Anti-thymocyte globulin

Clinical data
- ATC code: L04AA03 (WHO) L04AA04 (WHO);

Identifiers
- ChemSpider: none;
- ChEMBL: ChEMBL1201596;

= Anti-thymocyte globulin =

Antibodies to prevent and treat transplant rejection

Anti-thymocyte globulin (ATG) is an infusion of horse, bovine or rabbit-derived antibodies against human T cells and their precursors (thymocytes), which is used in the prevention and treatment of acute rejection in organ transplantation and therapy of aplastic anemia due to bone marrow insufficiency.

==Uses==
Two antithymocyte globulin (ATG) agents licensed for clinical use in the United States are Thymoglobulin (rabbit ATG, rATG, Genzyme) and Atgam (equine ATG, eATG, Pfizer). Thymoglobulin and Atgam are currently licensed for use in the treatment of renal allograft rejection; Atgam is additionally licensed for use in the treatment of aplastic anemia. Both drugs are used in off-label applications, especially as immunosuppression induction agents before and/or during kidney transplantation. A rabbit anti-T lymphocyte globulin made by Neovii Pharmaceuticals is marketed outside of the United States under the name Grafalon.

ATG administration very substantially reduces immune competence in patients with normal immune systems, through a combination of actions, some explicitly understood and some more hypothetical. rATG in particular effects large reductions (through cell lysis) in the number of circulating T lymphocytes, hence preventing (or at least delaying) the cellular rejection of transplanted organs. However, medical opinion remains divided as to when the benefit of this profound reduction in T cells outweighs the concomitant increased risks of infection and malignancy.
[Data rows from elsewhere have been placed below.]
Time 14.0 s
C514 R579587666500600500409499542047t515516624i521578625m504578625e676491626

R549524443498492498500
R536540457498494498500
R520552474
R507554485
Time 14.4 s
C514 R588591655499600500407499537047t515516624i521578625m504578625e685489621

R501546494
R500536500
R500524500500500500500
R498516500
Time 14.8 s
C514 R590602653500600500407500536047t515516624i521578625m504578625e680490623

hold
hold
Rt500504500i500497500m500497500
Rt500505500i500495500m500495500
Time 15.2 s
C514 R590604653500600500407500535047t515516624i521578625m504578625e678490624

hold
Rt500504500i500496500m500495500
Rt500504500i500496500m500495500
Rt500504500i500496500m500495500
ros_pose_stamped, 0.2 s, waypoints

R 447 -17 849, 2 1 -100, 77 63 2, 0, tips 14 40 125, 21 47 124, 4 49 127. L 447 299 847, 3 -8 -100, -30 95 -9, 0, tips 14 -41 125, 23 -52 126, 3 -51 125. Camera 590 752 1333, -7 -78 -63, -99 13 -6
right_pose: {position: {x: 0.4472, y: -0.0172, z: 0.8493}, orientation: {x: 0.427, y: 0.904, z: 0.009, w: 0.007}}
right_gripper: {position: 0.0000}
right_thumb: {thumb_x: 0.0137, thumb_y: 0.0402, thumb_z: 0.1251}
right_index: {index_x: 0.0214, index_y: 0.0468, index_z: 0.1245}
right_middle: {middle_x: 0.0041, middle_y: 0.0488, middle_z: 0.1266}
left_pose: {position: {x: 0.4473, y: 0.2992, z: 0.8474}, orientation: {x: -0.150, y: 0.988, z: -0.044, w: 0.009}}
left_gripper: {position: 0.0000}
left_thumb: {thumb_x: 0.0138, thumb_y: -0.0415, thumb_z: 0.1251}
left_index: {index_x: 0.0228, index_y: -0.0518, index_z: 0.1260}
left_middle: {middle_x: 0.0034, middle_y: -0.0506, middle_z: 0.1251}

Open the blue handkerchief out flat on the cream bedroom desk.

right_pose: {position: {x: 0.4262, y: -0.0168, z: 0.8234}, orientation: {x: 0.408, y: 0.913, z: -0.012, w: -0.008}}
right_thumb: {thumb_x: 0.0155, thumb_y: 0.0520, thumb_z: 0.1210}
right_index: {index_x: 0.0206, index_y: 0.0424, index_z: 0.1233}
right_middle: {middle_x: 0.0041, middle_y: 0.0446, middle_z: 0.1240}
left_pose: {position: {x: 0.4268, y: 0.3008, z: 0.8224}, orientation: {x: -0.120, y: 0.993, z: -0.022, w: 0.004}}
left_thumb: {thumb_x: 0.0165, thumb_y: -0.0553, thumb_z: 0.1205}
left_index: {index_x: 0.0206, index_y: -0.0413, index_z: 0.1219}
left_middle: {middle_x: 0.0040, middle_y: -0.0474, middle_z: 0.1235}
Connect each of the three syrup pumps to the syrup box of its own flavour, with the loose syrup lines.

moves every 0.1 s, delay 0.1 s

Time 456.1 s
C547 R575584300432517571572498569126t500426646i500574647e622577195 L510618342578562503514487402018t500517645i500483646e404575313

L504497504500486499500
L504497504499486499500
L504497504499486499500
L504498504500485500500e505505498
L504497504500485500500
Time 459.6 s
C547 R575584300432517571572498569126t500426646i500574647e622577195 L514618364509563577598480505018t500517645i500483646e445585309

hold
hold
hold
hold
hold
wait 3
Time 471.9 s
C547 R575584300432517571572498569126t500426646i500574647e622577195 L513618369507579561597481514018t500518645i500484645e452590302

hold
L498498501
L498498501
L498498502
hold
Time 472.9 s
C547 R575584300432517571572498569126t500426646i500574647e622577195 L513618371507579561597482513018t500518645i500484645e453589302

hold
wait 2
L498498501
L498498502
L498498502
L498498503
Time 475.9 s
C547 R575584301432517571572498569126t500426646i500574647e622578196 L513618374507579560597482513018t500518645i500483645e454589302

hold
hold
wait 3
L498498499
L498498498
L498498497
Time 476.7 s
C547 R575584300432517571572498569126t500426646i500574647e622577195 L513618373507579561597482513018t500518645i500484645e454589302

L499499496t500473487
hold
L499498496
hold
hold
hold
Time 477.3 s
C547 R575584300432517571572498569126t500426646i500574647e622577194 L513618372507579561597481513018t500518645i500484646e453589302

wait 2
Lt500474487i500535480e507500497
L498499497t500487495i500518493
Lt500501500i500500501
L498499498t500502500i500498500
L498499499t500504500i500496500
In the United States it is frequently given at the time of the transplant to prevent graft-versus-host disease, although many European centers prefer to reserve its use for the treatment of steroid-resistant acute rejection, as European centres generally serve more homogeneous populations and rejection tends to be less of a problem.

==Complications and alternatives==
ATG use can induce cytokine release syndrome, and has been thought to increase the risk of post-transplant lymphoproliferative disorder (PTLD); however, this association may not apply when lower dosing regimens are used. There is some evidence to suggest that inducing immunosuppression with rATG at organ transplantation may create conditions in the patient's immune system favorable to the development of immunological tolerance, but the exact basis for such a development remains largely speculative. Temporary depletion of the T-cell population at the time of the transplant also risks delayed acute rejection, which may be missed and cause severe damage to the graft.

Anti-IL-2Rα receptor antibodies such as basiliximab and daclizumab are increasingly being used in place of ATG as an induction therapy, as they do not cause cytokine release syndrome and (theoretically) improve the development of tolerance.

The cytokine release syndrome associated with ATG administration frequently causes high grade fevers (over 39 °C), chills, and possibly rigors during administration, for which reason steroids (normally methylprednisolone), diphenhydramine 25–50 mg, and acetaminophen 650 mg are usually co-administered. Such adverse reactions can often be controlled by slowing the infusion rate.

==History==

The first report of immunizing an animal of one species (guinea pig) against the immune cells of another species (mouse lymphocytes) was by Élie Metchnikoff in 1899. He reported injecting cells recovered from mouse lymph nodes into Guinea pigs and waiting for the immunization to result in the accumulation of anti-mouse antibodies in the Guinea pig blood. When he subsequently collected serum from these Guinea pigs and injected it into normal mice he observed a marked depletion in the number of circulating mouse lymphocytes.

=== Status in graft-versus-host disease ===

Rabbit ATG has been used in two randomised trials to reduce acute graft versus host disease in recipients receiving progenitor cell transplants.
While higher doses (15 mg/kg) reduced acute graft versus host this was offset by increased infections. However a long term follow up showed that at both high and low (7.5 mg/kg) doses chronic graft versus host was reduced.
A similar trial of anti-lymphocyte globulin showed a trend in reduction of acute graft versus host that was not statistically significant, but a reduction in chronic graft versus host.
The Canadian Blood and Marrow Transplant Group is currently conducting the first randomised trial in chronic graft versus host using an even lower dose of rabbit ATG (4.5 mg/kg) in an attempt to confirm these observations. The endpoint is the reduction in the proportion of patients with chronic graft versus host at 1 year, off immunosuppressants.